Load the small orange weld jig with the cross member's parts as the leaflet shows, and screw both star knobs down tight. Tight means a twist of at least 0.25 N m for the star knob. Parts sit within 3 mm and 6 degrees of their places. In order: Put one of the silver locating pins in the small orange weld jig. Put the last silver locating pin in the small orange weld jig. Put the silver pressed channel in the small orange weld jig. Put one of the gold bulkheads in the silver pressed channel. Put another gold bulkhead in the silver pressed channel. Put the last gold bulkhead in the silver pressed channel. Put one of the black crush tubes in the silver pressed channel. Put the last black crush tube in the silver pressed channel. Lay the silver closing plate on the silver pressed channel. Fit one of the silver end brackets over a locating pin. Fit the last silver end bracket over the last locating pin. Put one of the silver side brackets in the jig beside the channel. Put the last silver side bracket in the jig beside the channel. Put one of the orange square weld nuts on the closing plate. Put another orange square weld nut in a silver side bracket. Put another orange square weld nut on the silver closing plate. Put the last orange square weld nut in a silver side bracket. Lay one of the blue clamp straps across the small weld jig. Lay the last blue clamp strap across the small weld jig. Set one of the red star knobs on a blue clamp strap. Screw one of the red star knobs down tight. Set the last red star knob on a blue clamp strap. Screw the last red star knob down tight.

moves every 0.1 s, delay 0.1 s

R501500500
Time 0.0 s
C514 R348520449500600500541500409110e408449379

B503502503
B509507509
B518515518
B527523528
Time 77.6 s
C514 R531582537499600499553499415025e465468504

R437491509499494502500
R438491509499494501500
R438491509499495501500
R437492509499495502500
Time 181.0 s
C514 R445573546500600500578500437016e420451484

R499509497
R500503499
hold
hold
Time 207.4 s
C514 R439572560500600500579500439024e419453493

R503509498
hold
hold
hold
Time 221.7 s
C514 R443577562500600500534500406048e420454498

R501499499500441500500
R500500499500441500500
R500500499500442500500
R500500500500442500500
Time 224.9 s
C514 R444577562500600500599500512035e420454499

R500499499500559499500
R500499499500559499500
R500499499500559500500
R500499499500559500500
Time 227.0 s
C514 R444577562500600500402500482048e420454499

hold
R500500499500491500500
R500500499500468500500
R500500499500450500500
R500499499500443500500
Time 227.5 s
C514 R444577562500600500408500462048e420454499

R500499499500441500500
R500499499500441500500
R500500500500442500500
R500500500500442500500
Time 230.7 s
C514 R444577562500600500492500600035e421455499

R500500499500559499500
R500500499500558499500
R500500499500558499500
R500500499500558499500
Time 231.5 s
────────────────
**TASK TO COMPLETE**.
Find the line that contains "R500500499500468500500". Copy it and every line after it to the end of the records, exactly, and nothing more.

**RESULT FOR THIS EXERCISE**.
R500500499500468500500
R500500499500450500500
R500499499500443500500
Time 227.5 s
C514 R444577562500600500408500462048e420454499

R500499499500441500500
R500499499500441500500
R500500500500442500500
R500500500500442500500
Time 230.7 s
C514 R444577562500600500492500600035e421455499

R500500499500559499500
R500500499500558499500
R500500499500558499500
R500500499500558499500
Time 231.5 s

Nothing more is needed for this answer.